Pasticcio postmoderne, Et in Arcadia ego : création sur des musiques de Jean-Philippe Rameau (original) (raw)
Opéra-Comique, 1er février 2018, par Frédéric Norac ——
Et in Arcadia ego, Opéra-Comique de Paris. Photographie © Pierre Grosbois.
L'Opéra-Comique se serait-il abonné aux pasticcios et autres parodies ? Après Miranda, pamphlet morbide et féministe d'après Purcell, Kein Licht fatrasie militante de Philippe Manoury, le voici qui ouvre sa nouvelle saison (devenue annuelle comme on le sait) avec un spectacle mixte, pour ne pas dire bâtard, Et in Arcadia ego, en référence au célèbre tableau de Nicolas Poussin sur l'inéluctabilité de la mort même dans un pays idéal comme l'Arcadie des bergers littéraires.
L'écrivain à succès Eric Reinhardt a été convoqué pour réécrire le texte d'une anthologie d'airs et de chœurs qu'il a lui-même choisis dans un corpus de140 titres extraits de divers opéras de Rameau et les adapter à une nouvelle dramaturgie.
Son livret met en scène une héroïne unique baptisée, allez savoir pourquoi, Marguerite (une référence à Faust ou à l'effeuillement ?) qui au seuil de la mort revit les trois âges de son existence, enfance, maturité, vieillesse. Le nouveau texte et sa prosodie sonnent évidemment singulièrement factices et décalés par rapport à la tonalité de la musique et frôlent souvent le ridicule. Le prouve par la négative l'avant dernier numéro, la mort de Marguerite, utilisant le fameux air de Phèdre, d'Hippolyte et Aricie « Quelle plainte en cieux lieux m'appelle ? » où la soliste chante, à une ou deux variantes près, le texte d'origine tandis que les surtitres le commentent à grand coup de concepts destinés à le faire coller à la nouvelle situation et qui laisse entendre à quel point la musique de Rameau fait corps et ennoblit le texte soi-disant conventionnel de l'Abbé Pellegrin.
Léa Desandre, Et in Arcadia ego, Opéra-Comique de Paris. Photographie © Pierre Grosbois.

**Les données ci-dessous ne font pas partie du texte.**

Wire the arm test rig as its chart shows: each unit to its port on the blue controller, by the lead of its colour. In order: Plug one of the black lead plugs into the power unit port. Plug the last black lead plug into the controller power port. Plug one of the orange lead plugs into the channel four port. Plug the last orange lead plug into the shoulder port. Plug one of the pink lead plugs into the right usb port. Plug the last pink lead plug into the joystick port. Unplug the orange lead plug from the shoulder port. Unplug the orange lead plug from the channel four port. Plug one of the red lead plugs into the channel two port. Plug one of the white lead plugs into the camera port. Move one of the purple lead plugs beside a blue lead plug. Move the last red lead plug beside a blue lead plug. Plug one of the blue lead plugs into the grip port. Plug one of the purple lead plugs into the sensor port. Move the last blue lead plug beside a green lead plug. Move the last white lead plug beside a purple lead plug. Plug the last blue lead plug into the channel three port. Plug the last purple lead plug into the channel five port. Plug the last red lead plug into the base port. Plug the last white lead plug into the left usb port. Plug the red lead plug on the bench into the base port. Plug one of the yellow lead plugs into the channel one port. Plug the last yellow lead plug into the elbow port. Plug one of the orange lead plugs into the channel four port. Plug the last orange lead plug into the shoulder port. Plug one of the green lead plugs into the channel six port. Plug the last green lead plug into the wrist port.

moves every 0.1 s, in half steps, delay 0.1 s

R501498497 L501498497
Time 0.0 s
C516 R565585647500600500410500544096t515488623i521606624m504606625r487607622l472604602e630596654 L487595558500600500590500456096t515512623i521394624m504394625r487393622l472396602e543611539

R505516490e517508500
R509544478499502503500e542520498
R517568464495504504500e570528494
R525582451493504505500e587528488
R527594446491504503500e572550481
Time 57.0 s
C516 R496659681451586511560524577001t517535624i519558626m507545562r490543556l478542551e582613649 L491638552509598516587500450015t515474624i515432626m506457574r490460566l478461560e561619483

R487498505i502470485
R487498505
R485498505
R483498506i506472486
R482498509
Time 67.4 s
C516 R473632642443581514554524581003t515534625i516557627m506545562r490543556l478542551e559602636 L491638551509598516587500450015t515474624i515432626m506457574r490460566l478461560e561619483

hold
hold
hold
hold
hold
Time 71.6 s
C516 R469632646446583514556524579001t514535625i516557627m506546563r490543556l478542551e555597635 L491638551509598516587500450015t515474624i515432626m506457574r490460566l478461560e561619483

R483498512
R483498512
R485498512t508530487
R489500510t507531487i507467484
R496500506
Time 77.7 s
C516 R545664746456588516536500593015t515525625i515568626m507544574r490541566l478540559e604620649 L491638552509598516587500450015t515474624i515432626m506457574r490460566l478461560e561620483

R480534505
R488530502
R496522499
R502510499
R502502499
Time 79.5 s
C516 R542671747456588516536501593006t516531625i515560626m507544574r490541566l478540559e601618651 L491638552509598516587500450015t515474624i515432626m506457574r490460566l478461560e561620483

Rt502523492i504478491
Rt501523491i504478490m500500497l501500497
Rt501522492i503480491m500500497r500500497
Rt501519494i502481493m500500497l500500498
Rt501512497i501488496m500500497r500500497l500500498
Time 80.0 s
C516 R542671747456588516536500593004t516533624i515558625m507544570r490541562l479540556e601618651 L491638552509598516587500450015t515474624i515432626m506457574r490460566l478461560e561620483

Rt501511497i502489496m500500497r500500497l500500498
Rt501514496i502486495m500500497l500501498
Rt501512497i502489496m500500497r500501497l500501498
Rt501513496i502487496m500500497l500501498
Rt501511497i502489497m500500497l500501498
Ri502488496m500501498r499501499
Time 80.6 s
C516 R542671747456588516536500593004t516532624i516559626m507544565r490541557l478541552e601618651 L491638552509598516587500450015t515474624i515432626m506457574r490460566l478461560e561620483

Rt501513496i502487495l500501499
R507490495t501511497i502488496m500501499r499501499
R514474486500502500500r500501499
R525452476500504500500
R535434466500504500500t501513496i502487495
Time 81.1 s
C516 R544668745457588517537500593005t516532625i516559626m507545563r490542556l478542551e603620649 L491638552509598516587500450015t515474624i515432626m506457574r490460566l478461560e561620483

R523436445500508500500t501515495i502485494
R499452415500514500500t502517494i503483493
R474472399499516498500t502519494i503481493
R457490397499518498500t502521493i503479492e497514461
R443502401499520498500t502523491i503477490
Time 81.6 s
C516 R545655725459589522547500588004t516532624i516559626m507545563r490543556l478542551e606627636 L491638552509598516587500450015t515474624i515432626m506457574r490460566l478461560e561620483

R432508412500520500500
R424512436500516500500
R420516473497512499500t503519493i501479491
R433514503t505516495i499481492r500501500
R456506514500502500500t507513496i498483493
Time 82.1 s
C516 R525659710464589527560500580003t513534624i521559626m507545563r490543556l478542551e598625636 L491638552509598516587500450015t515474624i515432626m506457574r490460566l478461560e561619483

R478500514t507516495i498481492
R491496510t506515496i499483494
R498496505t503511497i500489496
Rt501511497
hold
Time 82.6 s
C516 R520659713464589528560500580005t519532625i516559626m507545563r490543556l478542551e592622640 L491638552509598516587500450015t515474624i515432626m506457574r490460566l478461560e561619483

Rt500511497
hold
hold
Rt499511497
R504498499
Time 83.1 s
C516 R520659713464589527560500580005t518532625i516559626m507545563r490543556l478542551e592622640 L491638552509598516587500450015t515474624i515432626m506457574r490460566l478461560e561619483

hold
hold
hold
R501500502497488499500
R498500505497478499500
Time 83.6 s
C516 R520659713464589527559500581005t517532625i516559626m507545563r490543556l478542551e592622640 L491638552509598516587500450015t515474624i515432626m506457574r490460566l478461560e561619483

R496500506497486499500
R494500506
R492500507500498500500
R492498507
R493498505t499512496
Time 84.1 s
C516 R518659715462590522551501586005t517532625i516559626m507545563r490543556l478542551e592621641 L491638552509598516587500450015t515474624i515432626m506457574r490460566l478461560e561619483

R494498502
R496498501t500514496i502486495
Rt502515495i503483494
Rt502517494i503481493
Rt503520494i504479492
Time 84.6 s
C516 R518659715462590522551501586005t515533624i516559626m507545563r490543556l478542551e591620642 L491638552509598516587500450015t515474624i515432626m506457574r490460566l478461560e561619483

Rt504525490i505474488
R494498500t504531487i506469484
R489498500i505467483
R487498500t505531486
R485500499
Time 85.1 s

Si quelques moments arrivent à émerger avec une certaine poésie de ce prétentieux tissu de banalités, c'est grâce d'abord à la beauté vocale et à la présence scénique de Léa Desandre. La jeune mezzo déjà remarquée dans Alcyone se révèle une excellente comédienne et a bien du mérite à affronter, seule sur scène pendant près d'une heure quarante-cinq, la vacuité du propos et les outrances d'une mise en scène qui ne recule devant aucun gadget. Le pire étant sûrement cet énorme boudin gonflable noir — censé symboliser la mort et le néant — qui s'enfle pendant la chaconne finale au point de faire craindre une explosion inopportune, sans parler même de ces cactus de glace tombant des cintres qui s'égouttent lentement dans des bassines pendant la première partie du spectacle, les adieux à l'Enfance, d'une lenteur et d'une monotonie irrépressible où la protagoniste se mire longuement dans une sorte miroir convexe en se promenant à pas mesuré sur le plateau tandis qu'elle interpelle ses « jouets » dont le masque géant au centre de la scène est sans doute un des avatars.
L'autre élément majeur qui avec sa performance sauve la soirée, c'est évidemment la présence dans la fosse de Christophe Rousset à la tête des Talents lyriques associés à l'ensemble Les Eléments (invisibles) dont le Rameau, tonique, coloré, imaginatif et voluptueux est finalement le meilleur soutien de la chanteuse.
Reconnaissons tout de même que le travail de la metteuse en scène Phia Ménard et de son collaborateur à la scénographie et aux lumières Eric Soyer (copieusement hués à leur apparition aux saluts en compagnie du librettiste) produit quelques belles images comme ce jeu de claustra qui ne ménage à la protagoniste qu'une toute petite fenêtre comme pour symboliser son enfermement ou la spectaculaire transformation du décor à l'avant-dernier tableau qui laisse une sensation puissante d'écrasement. Mais tout de même que de moyens déployés pour un résultat pour le moins mitigé.
Léa Desandre, Et in Arcadia ego, Opéra-Comique de Paris. Photographie © Pierre Grosbois.
Prochaines représentations les 3, 5, 7, 9 et 11 février.
Diffusion en direct sur Mezzo et Culturebox le 9 février à 20h.